Our research will make this process much simpler. If it is possible to represent the loss function for a problem and the set of all possible solutions in terms of finite state automata, then our techniques lead directly to an efficient dynamic oracle. This means that we will be able to extend error aware training to a wider range of existing and new problems in this field.

Friday, August 6, 2021

*SEM 2021: The 10th Joint Conference on Lexical and Computational Semantics
QA Session 6: Discourse, Dialog, Generation (15:54-16:02 PM UTC)
Poster Session 6: Discourse, Dialog, Generation (16:10-17:00 PM UTC)
Disentangling Online Chats with DAG-Structured LSTMs
Duccio Pappadopulo (Bloomberg), Lisa Bauer (UNC Chapel Hill), Marco Farina (Bloomberg), Ozan İrsoy (Bloomberg), Mohit Bansal (UNC)

Click here to read "Disentangling Online Chats with DAG-structured LSTMs" published at *SEM 2021 on August 6, 2021

Please summarize your research.

Duccio: Online chat and text messaging systems are very common communication tools nowadays. The text conversations among groups of users have rich, complex structures that can be an obstacle for downstream NLP  tasks such as question answering, summarization or topic modeling. Disentangling these interwoven conversation threads is a crucial step before these other tasks can be performed.
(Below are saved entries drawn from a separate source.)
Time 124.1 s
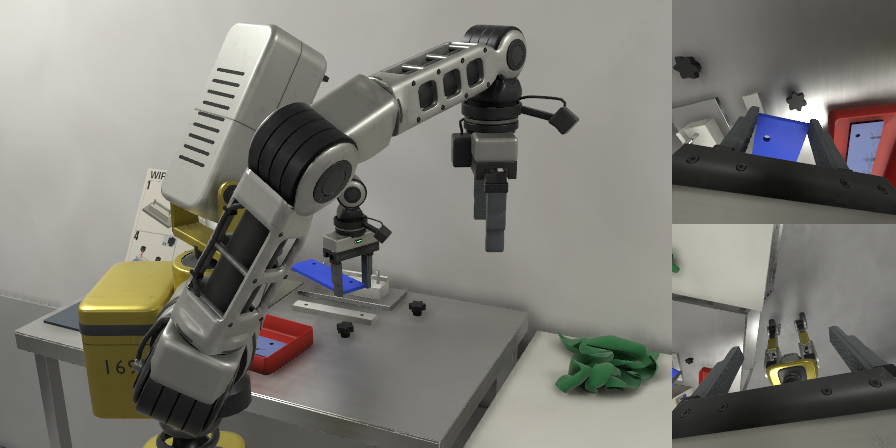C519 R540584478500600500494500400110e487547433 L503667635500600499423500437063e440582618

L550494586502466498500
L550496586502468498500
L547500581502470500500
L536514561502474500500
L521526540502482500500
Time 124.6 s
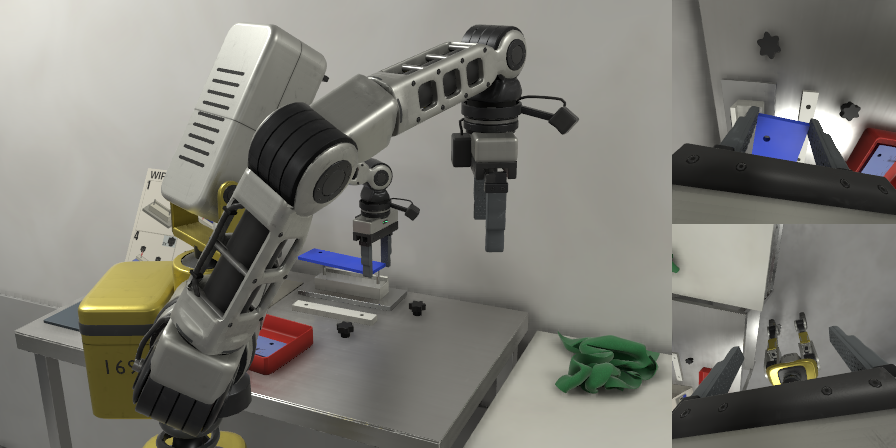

To simplify this quite challenging clustering problem, it is intuitive to assume the existence of a binary relation between posts, where a post either starts a new thread (e.g., by asking a new question) or replies to a previous thread. Once all the reply-to pairs have been identified, threads immediately follow.
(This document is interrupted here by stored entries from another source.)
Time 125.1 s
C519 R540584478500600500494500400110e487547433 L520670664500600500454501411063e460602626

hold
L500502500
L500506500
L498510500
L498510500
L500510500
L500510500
The benefit of framing the problem this way, is that identifying reply-to pairs is a much simpler classification problem: given a post, we aim to predict which of the previous posts it is replying to.

Our work was motivated by a new dataset released in 2019 by Kummerfeld et al, which includes annotated reply-to pairs to be used for training to conversation disentanglement models.

In our paper, we introduce a new architecture to perform thread disentanglement. Building on our previous work, “Dialogue Act Classification in Group Chats with DAG-LSTMs,” published during the 1st Workshop on Conversational Interaction Systems at SIGIR 2019, we use DAG-LSTMs to encode textual features, as they allow us to keep track of the graph-like structure of a conversation generated by the existence of user turns and user mentions.

We expand the set of features introduced for the baseline model by Kummerfeld et al. in order to capture the instances in which a user mentions another using an abbreviated or misspelled version of their username.

Excerpt from the IRC dataset (left) and our reply-to classifier architecture (right)
Excerpt from the IRC dataset (left) and our reply-to classifier architecture (right). Blue dots represent a unidirectional DAG-LSTM unit processing the states coming from the children of the current node. Red dots represent the GRU units performing thread encoding. At this point in time, we are computing the score (log-odds) of fifth utterance replying to the third.

Why are these results notable? How does it advance the state-of-the-art in the field of natural language processing/computational linguistics?
Our work achieves state-of-the-art results in the task of recovering reply-to relations.

We performed thorough feature ablation experiments showing that our model and new handcrafted features provide a significant improvement with respect to existing strong baselines, thanks to their ability to capture the uniquely complex structure of conversational data, leveraging relationships in user turns and mentions.

While the new features we introduce are tailored to the dataset we used to evaluate our model, the DAG-LSTM architecture is flexible enough to be applied to other datasets for which disentanglement is a prerequisite for downstream tasks. In particular, while we only use user turn and user mentions metadata to define parent-child links in the DAG-LSTM graph, additional relations can be used. Examples include time difference, the existence of common words in two utterances, or, more generally, any binary relation that can be dataset specific.

Furthermore, we believe our model is simple enough to allow for deployment in live scenarios where latency is a concern.